Regular readers of this column will remember that I gave the Trident ad a bit of a battering a few weeks ago. It caused me some pain to do it because JWT is not an agency in robust health at the moment and nobody wants to kick a sick dog. But Trident is Cadbury's big play into the £300m chewing gum market, the culmination of two years of pre-launch prep. It's not just taking on Wrigley's; it's hoping to redraw the nation's jawing habits. Less hygiene, more pleasure: chewing gum as spit-it-out sweetie. After years of chewing in pursuit of oral social acceptability (pre-brushing, post-curry), now we're being encouraged to enjoy its juicy fruit flavour.
Except that instead of enjoying it, quite a few of us were offended by it. More than 500 were offended enough to get off their backsides and call the Advertising Standards Authority to say so; considering the natural inertia of the human condition that's quite remarkable.
But not nearly as remarkable as the fact that Cadbury knew that its ads - showing a black comedian with strong Caribbean accent doing a stand-up routine about gum and white people talking with Caribbean accents - would not play well with a significant proportion of the African-Caribbean population. Well, I say significant, but clearly that's a matter of some debate. Cadbury's own pre-testing of the ad found that one in five of African-Caribbeans were offended by the concept, but Cadbury didn't find that figure significant enough to call a halt.
Cadbury's reasoning is that this 20 per cent offensiveness level is in line with the general population scores found across the board in pre-testing, which seems pretty staggering to me. And Cadbury says the spontaneous comments about being offended were limited to the African population, the sort of argument you might make in favour of shooting yourself in the foot.
Anyway, the ASA has cried foul and shot the ads: a mercy killing for these malformed commercials. It's been a sorry affair. JWT is not a bad agency and certainly neither client nor agency set out to offend. It seems likely that the combination of a bad creative idea, excruciatingly executed, and naive insensitivity combined to cause genuine distress among consumers. The fact remains, though, that to spend two years, many millions of pounds and an awful lot of energy producing a marketing drive that so many find racist shows a gross error of governance.
Claire Beale is editor of 'Campaign'; claire.beale@haynet
BEALE'S BEST IN SHOW PLAYSTATION 3 (TBWA)
PlayStation has a history of producing some brilliantly weird, award-winning advertisements. Theirs was the original second life, and the commercials by TBWA perfectly evoked the gaming experience. Of course, first life was a quite bit simpler back then.
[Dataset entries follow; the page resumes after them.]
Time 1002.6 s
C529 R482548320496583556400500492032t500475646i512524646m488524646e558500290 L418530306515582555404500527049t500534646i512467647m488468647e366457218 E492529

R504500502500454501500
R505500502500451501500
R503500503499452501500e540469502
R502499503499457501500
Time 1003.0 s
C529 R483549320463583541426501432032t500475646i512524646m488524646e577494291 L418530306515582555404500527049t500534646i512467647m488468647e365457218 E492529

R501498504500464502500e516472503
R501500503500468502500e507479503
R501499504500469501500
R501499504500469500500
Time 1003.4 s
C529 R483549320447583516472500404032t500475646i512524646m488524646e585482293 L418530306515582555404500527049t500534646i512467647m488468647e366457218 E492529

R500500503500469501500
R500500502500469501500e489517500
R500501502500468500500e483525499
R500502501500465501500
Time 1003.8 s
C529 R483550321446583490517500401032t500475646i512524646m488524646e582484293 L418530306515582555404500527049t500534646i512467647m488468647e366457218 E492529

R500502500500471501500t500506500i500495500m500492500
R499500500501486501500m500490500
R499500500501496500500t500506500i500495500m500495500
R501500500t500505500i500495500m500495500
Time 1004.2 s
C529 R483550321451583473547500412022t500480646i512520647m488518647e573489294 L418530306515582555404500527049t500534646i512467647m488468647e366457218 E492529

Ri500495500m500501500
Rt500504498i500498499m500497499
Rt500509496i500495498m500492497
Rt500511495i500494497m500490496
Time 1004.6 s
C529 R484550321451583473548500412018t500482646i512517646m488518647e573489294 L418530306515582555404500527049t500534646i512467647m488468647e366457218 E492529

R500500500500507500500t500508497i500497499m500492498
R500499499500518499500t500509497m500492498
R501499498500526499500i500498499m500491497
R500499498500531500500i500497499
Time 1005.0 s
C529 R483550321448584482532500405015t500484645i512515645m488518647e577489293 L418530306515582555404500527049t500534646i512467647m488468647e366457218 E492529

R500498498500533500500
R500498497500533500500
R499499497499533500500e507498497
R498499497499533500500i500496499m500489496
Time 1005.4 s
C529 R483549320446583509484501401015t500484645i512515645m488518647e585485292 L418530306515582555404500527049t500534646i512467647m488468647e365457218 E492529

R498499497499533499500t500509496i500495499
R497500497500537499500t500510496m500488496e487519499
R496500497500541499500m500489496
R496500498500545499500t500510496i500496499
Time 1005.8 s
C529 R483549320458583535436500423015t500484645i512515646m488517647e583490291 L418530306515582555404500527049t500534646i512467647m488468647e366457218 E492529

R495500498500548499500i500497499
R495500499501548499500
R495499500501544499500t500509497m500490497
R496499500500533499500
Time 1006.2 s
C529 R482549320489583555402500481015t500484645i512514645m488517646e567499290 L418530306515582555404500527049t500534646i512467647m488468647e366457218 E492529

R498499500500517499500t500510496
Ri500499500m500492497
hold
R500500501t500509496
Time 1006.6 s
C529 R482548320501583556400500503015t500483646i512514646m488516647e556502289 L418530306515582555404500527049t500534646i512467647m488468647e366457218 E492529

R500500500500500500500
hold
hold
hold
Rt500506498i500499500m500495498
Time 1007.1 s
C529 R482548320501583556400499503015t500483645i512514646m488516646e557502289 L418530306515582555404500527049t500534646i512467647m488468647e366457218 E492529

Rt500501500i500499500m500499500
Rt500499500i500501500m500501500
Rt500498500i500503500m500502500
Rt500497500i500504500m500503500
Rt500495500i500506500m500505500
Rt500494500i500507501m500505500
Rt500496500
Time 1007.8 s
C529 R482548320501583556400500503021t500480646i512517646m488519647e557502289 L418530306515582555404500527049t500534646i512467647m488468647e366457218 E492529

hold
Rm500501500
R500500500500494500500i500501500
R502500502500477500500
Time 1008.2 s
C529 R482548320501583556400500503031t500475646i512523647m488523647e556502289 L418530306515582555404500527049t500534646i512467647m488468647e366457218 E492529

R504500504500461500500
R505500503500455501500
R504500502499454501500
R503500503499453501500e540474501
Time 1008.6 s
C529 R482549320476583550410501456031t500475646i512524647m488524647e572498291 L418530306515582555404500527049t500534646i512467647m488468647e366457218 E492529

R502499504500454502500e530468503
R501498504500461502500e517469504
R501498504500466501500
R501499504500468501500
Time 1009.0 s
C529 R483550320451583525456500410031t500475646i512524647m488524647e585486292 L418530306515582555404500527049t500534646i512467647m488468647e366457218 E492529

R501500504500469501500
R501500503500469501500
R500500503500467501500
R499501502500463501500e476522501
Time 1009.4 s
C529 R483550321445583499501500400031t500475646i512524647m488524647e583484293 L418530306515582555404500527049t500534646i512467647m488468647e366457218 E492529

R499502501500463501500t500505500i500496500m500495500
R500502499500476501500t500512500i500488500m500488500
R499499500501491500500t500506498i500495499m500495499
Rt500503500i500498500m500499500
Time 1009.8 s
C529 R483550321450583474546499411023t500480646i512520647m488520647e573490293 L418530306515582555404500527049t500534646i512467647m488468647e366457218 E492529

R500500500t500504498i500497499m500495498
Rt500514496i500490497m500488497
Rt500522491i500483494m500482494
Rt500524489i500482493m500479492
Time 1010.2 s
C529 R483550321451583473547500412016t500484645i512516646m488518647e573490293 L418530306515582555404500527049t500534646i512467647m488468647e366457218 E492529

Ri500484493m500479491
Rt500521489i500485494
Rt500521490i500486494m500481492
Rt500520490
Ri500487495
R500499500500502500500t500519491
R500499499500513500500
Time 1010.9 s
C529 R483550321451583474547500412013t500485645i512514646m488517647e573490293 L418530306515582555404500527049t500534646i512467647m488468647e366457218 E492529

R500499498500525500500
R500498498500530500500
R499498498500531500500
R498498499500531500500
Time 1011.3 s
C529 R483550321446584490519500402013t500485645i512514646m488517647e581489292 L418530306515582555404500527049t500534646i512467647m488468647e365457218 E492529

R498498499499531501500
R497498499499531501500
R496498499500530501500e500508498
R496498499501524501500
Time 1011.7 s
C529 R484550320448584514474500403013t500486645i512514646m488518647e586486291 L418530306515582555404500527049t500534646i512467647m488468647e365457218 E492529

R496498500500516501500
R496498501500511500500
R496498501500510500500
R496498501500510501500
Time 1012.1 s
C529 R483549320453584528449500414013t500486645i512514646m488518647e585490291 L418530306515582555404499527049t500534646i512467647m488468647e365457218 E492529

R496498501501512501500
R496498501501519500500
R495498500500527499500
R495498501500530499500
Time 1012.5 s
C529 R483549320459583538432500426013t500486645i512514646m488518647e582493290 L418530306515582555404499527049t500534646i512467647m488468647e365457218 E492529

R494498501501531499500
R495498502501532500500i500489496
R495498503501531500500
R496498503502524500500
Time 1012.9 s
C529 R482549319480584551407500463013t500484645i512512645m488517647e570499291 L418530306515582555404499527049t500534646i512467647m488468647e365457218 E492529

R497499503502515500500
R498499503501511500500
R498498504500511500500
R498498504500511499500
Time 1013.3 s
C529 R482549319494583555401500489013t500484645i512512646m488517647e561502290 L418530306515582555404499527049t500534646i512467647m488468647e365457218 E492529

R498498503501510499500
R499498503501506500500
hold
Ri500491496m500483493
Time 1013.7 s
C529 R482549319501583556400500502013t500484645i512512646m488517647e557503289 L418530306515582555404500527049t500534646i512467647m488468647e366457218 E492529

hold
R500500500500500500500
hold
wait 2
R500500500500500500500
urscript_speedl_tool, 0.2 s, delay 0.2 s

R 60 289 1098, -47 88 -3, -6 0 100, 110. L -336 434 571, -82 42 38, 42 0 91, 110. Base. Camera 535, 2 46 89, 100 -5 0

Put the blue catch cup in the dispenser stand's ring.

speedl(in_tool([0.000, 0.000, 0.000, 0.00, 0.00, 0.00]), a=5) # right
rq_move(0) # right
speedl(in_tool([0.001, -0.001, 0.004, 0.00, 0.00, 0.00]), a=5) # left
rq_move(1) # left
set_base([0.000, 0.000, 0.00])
Not just for the gamers - for whom the early PlayStations were addictively different, despite their relative simplicity - but also for the manufacturers themselves.
These days the competitive set (including all the gaming, Second Life, World of Warcraft stuff on the web) is fierce. And when you consider that the three biggies - PlayStation, Xbox and Nintendo Wii - have just launched their latest generation games, with budgets to match, ad standout is key. TBWA's latest, for PlayStation3, doesn't disappoint. Set in a nightmare hotel populated with the requisite cast of weirdos, it's as impenetrable, lush and bizarre as you could wish for. And this being geek/youth territory it lives beautifully online, too. And I've absolutely no idea what it all means, which somehow seems just as it should be.